George W. Nilsson and Monta W. Shirley, Los Angeles, Cal., for defendants.

MEMORANDUM OF DECISION ON MOTION OF PLAINTIFF FOR PARTIAL SUMMARY JUDGMENT

WHELAN, District Judge.

In this action plaintiff has moved for partial summary judgment. Defendants have opposed such motion and the motion has been submitted for decision after argument both oral and written was presented to the Court.

Plaintiff is the owner of the real property which is the subject of this action in fee simple subject to the effect of mining claims covering the real property described in plaintiff's complaint and located by defendant Curtis Howe Springer. Plaintiff contends that defendants have been and are using such real property for various purposes, primarily for the purposes of a resort hotel operation and related facilities, as well as for a manufacturing plant for "health" foods and for other purposes including preparation of printed materials and tape recordings for radio broadcasts. Plaintiff contends that defendants are not entitled to use such real property other than for mining purposes. Defendants contend that defendant Curtis Howe Springer may use the surface of his mining claims for any purpose he desires.

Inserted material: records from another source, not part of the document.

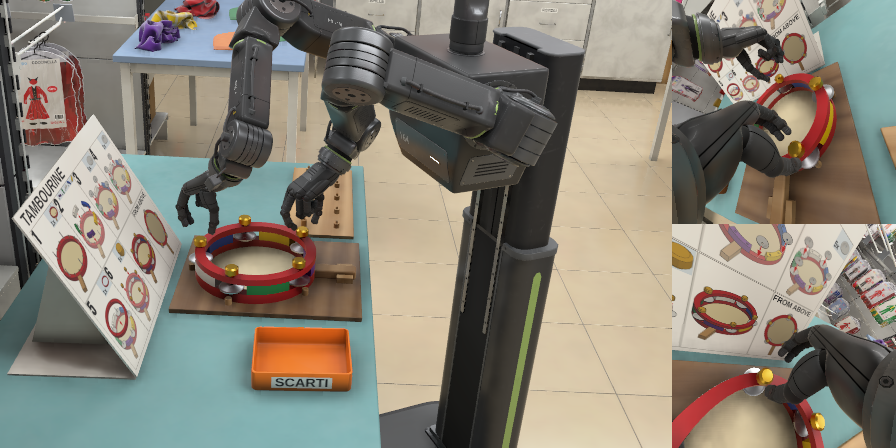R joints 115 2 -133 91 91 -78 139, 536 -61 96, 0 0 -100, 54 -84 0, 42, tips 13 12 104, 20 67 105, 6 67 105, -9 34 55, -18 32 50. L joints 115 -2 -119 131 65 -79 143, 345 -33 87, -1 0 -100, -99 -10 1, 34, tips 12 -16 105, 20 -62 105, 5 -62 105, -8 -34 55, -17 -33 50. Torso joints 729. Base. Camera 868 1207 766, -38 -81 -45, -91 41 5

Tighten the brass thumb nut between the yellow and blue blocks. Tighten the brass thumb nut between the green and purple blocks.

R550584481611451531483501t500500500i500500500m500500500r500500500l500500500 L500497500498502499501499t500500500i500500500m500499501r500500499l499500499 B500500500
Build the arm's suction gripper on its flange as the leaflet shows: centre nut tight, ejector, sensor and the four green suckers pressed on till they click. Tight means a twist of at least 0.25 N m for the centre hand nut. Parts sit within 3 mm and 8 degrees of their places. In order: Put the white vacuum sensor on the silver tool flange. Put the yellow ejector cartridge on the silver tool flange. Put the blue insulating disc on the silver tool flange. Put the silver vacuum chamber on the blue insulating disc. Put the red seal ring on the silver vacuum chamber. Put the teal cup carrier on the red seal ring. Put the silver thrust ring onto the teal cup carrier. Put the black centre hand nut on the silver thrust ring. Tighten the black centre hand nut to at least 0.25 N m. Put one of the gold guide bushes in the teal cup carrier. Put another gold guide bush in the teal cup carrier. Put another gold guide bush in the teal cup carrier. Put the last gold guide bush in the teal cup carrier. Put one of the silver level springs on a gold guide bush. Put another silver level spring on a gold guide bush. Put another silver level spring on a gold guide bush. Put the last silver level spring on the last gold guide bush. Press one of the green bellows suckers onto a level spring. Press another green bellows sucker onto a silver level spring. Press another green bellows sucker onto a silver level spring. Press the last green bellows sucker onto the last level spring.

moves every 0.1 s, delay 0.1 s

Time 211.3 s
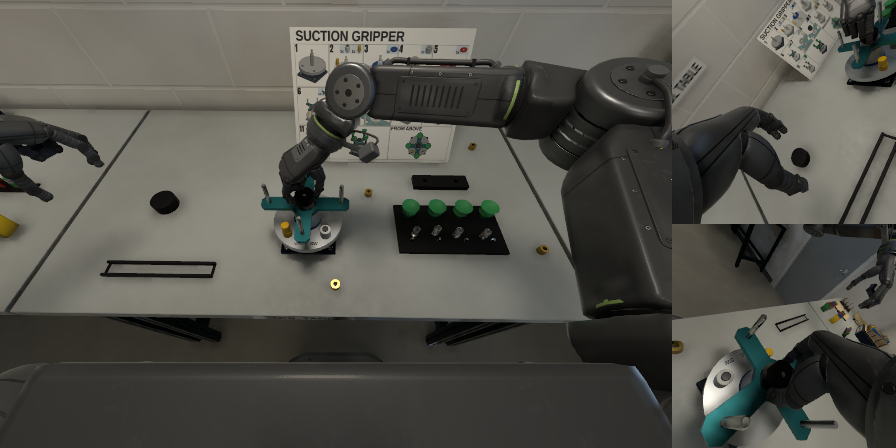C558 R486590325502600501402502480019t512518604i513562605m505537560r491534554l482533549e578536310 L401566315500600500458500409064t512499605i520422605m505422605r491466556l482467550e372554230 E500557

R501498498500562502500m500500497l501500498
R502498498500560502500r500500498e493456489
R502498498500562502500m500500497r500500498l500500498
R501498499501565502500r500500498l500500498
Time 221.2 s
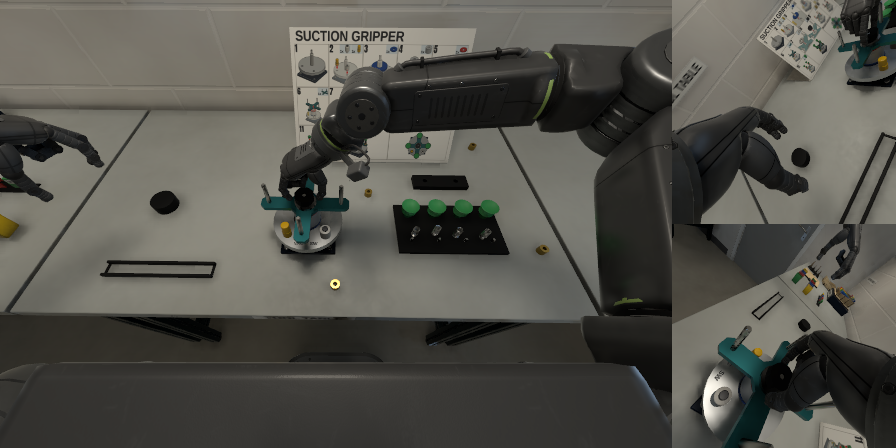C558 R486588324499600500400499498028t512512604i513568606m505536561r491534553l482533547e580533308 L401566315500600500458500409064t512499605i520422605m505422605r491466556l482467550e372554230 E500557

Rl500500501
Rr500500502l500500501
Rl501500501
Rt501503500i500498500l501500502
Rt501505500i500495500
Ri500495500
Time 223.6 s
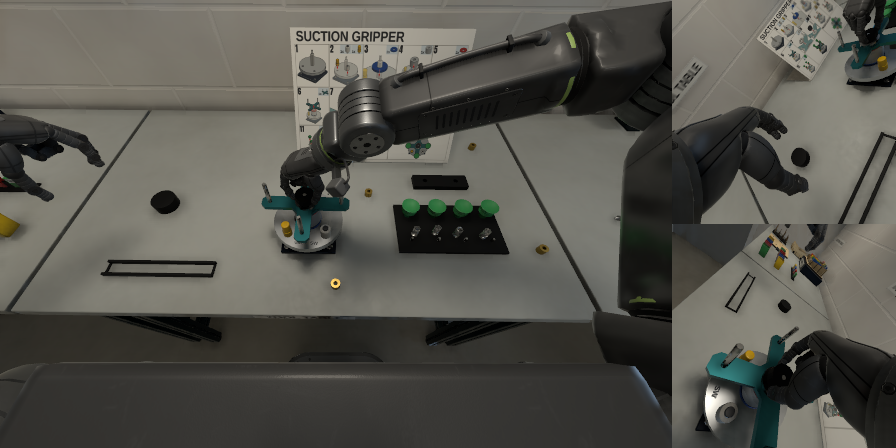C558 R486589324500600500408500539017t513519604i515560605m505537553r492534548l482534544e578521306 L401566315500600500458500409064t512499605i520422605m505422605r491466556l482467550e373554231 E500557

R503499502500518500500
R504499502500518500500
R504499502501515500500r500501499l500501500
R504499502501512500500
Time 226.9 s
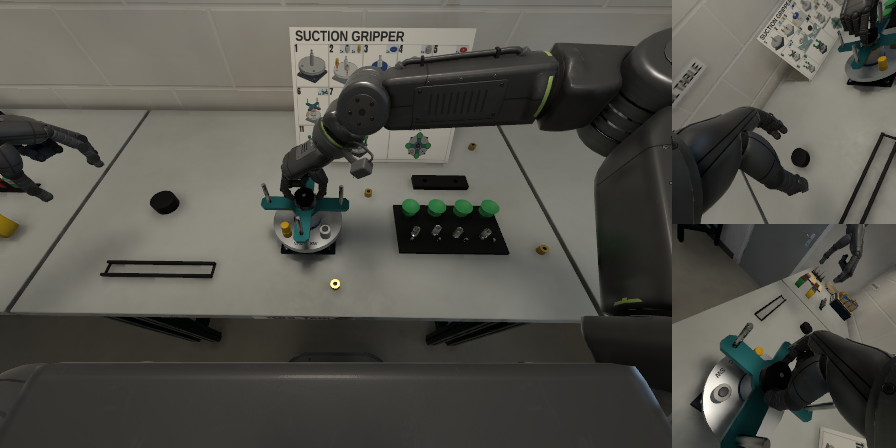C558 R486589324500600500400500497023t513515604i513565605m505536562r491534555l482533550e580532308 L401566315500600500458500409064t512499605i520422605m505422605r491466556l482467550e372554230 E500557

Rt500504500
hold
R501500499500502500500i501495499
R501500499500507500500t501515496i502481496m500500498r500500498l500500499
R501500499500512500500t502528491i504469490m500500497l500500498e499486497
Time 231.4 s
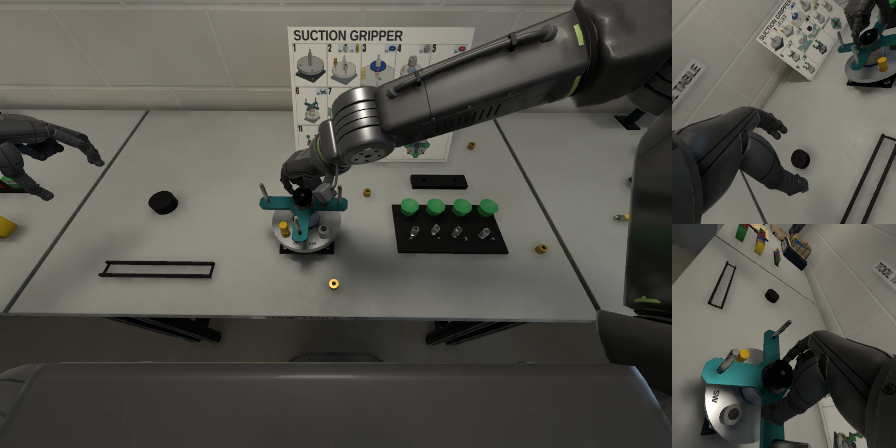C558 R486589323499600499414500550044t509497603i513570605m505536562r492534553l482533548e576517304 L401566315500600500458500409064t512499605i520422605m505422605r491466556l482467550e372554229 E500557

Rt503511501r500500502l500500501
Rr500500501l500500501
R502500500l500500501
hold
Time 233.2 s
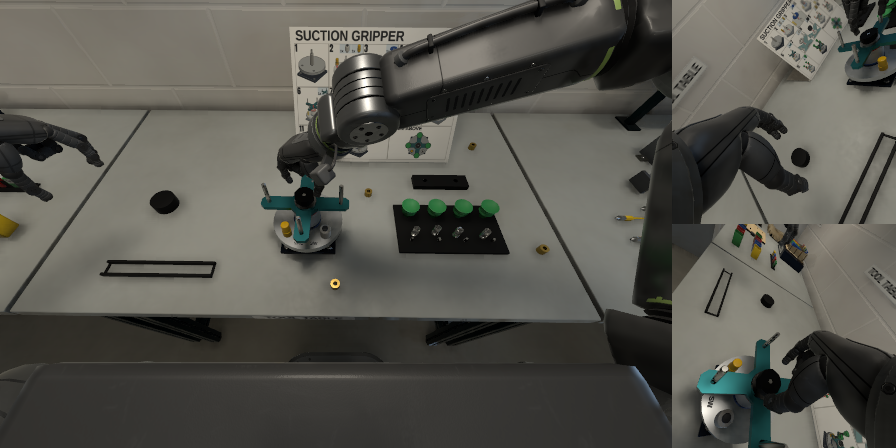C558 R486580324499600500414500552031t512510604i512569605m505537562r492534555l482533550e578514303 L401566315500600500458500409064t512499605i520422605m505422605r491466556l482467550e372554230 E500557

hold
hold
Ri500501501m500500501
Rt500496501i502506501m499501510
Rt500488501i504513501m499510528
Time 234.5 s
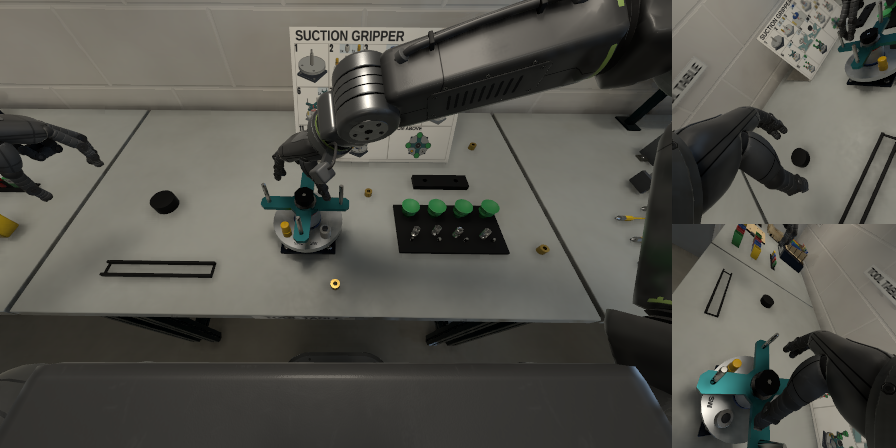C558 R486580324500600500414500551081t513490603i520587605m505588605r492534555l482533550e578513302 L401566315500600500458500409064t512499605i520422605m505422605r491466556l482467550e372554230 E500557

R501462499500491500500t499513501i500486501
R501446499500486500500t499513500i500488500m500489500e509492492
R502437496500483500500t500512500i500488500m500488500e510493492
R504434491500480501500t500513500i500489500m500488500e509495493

From the record now before the Court it is clear that the United States is the owner in fee simple of the real property described in the complaint, subject only to the effect of the mining claims located by defendant Curtis Howe Springer. It is undisputed that the defendants have been and are using such property for purposes other than mining; that it is used for the purpose of a resort hotel operation and related facilities, and for a manufacturing plant for "health" foods and for other purposes including preparation of printed materials and tape recordings for radio broadcasts. It is also undisputed that there are on such real property a number of structures and facilities of various kinds, including four guest-room buildings aggregating 59 units, a dining room with kitchen facilities, an administration building, a chapel-meeting room, indoor and outdoor mineral baths, a number of out buildings, electrical facilities and various other structures and facilities. It is undisputed that defendants are using the real property for purposes other than prospecting, mining or processing minerals, or purposes reasonably incident to such mining activities.

It is clear that defendants intend to continue using such real property for purposes not related to mining.

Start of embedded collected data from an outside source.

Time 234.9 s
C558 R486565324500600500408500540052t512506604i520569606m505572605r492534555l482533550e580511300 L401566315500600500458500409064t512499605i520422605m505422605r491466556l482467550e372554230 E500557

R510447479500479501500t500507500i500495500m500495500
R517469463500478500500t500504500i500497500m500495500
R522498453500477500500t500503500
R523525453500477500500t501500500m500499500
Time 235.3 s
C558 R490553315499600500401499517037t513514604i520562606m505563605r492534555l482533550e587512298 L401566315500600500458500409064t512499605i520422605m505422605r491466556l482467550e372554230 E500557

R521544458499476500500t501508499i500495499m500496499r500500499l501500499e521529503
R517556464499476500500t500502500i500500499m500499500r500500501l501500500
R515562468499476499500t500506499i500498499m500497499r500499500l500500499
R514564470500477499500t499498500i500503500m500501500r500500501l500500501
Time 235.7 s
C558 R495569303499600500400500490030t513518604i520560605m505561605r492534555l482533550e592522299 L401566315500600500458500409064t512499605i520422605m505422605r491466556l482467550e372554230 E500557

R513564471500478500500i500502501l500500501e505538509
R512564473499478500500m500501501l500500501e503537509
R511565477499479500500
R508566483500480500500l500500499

Defendant Curtis Howe Springer has not secured a patent for his mining claims nor has he made payment for the lands in question.

Defendant Curtis Howe Springer located his mining claims prior to 1955. In 1955 the Congress enacted 30 U.S.C. § 612, which in sub-division (a) thereof states as follows:

"Any mining claim hereafter located under the mining laws of the United States shall not be used, prior to issuance of patent therefor, for any purposes other than prospecting, mining or processing operations and uses reasonably incident thereto."

Defendants contend that prior to 1955 there was no such limitation.

Defendants' contention just mentioned is without merit. See United States v. Nogueira, 403 F.2d 816, 824-825 (9th Cir. 1968). Prior to 1955 it would seem clear that a mining claimant could not use the claim for any purposes other than mining purposes and uses reasonably incident to mining, at least prior to the time that he had done everything to secure a patent even though he had not as yet actually received his patent. Teller...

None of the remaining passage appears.